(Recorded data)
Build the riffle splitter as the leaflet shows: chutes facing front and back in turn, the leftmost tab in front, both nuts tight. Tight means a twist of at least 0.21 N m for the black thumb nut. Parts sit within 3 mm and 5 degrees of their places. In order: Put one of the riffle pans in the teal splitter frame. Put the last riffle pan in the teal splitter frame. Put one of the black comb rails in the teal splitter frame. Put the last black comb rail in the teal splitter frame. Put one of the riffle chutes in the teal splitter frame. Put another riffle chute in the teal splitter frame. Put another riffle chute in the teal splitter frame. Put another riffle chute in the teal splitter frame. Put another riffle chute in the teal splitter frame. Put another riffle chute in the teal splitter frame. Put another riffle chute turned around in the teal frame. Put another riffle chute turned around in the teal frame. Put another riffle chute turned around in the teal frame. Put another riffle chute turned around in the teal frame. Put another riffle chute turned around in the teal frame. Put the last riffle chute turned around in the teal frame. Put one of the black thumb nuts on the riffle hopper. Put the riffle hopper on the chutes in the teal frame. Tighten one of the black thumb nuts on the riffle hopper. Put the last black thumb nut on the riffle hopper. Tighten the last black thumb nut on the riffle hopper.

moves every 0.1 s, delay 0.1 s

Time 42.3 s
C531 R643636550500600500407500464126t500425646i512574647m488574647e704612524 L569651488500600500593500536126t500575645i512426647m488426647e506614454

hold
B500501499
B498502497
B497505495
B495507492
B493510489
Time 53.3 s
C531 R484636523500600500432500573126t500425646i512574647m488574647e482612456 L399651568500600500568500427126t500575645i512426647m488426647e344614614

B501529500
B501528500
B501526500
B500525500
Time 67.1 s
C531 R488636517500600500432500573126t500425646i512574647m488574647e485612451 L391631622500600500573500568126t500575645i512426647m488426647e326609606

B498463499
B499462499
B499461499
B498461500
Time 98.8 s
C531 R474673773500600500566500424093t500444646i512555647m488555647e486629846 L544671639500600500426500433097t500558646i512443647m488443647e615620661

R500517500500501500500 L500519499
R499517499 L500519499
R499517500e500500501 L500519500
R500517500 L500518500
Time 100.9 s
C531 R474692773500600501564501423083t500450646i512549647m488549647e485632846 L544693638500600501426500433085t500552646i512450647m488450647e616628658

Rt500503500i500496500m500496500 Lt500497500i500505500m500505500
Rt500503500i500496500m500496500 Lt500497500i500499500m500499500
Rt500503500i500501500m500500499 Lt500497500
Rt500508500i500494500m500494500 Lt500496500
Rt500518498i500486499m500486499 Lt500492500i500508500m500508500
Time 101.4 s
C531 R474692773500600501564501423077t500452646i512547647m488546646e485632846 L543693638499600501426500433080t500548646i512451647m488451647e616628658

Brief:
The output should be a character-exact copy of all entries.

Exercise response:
Build the riffle splitter as the leaflet shows: chutes facing front and back in turn, the leftmost tab in front, both nuts tight. Tight means a twist of at least 0.21 N m for the black thumb nut. Parts sit within 3 mm and 5 degrees of their places. In order: Put one of the riffle pans in the teal splitter frame. Put the last riffle pan in the teal splitter frame. Put one of the black comb rails in the teal splitter frame. Put the last black comb rail in the teal splitter frame. Put one of the riffle chutes in the teal splitter frame. Put another riffle chute in the teal splitter frame. Put another riffle chute in the teal splitter frame. Put another riffle chute in the teal splitter frame. Put another riffle chute in the teal splitter frame. Put another riffle chute in the teal splitter frame. Put another riffle chute turned around in the teal frame. Put another riffle chute turned around in the teal frame. Put another riffle chute turned around in the teal frame. Put another riffle chute turned around in the teal frame. Put another riffle chute turned around in the teal frame. Put the last riffle chute turned around in the teal frame. Put one of the black thumb nuts on the riffle hopper. Put the riffle hopper on the chutes in the teal frame. Tighten one of the black thumb nuts on the riffle hopper. Put the last black thumb nut on the riffle hopper. Tighten the last black thumb nut on the riffle hopper.

moves every 0.1 s, delay 0.1 s

Time 42.3 s
C531 R643636550500600500407500464126t500425646i512574647m488574647e704612524 L569651488500600500593500536126t500575645i512426647m488426647e506614454

hold
B500501499
B498502497
B497505495
B495507492
B493510489
Time 53.3 s
C531 R484636523500600500432500573126t500425646i512574647m488574647e482612456 L399651568500600500568500427126t500575645i512426647m488426647e344614614

B501529500
B501528500
B501526500
B500525500
Time 67.1 s
C531 R488636517500600500432500573126t500425646i512574647m488574647e485612451 L391631622500600500573500568126t500575645i512426647m488426647e326609606

B498463499
B499462499
B499461499
B498461500
Time 98.8 s
C531 R474673773500600500566500424093t500444646i512555647m488555647e486629846 L544671639500600500426500433097t500558646i512443647m488443647e615620661

R500517500500501500500 L500519499
R499517499 L500519499
R499517500e500500501 L500519500
R500517500 L500518500
Time 100.9 s
C531 R474692773500600501564501423083t500450646i512549647m488549647e485632846 L544693638500600501426500433085t500552646i512450647m488450647e616628658

Rt500503500i500496500m500496500 Lt500497500i500505500m500505500
Rt500503500i500496500m500496500 Lt500497500i500499500m500499500
Rt500503500i500501500m500500499 Lt500497500
Rt500508500i500494500m500494500 Lt500496500
Rt500518498i500486499m500486499 Lt500492500i500508500m500508500
Time 101.4 s
C531 R474692773500600501564501423077t500452646i512547647m488546646e485632846 L543693638499600501426500433080t500548646i512451647m488451647e616628658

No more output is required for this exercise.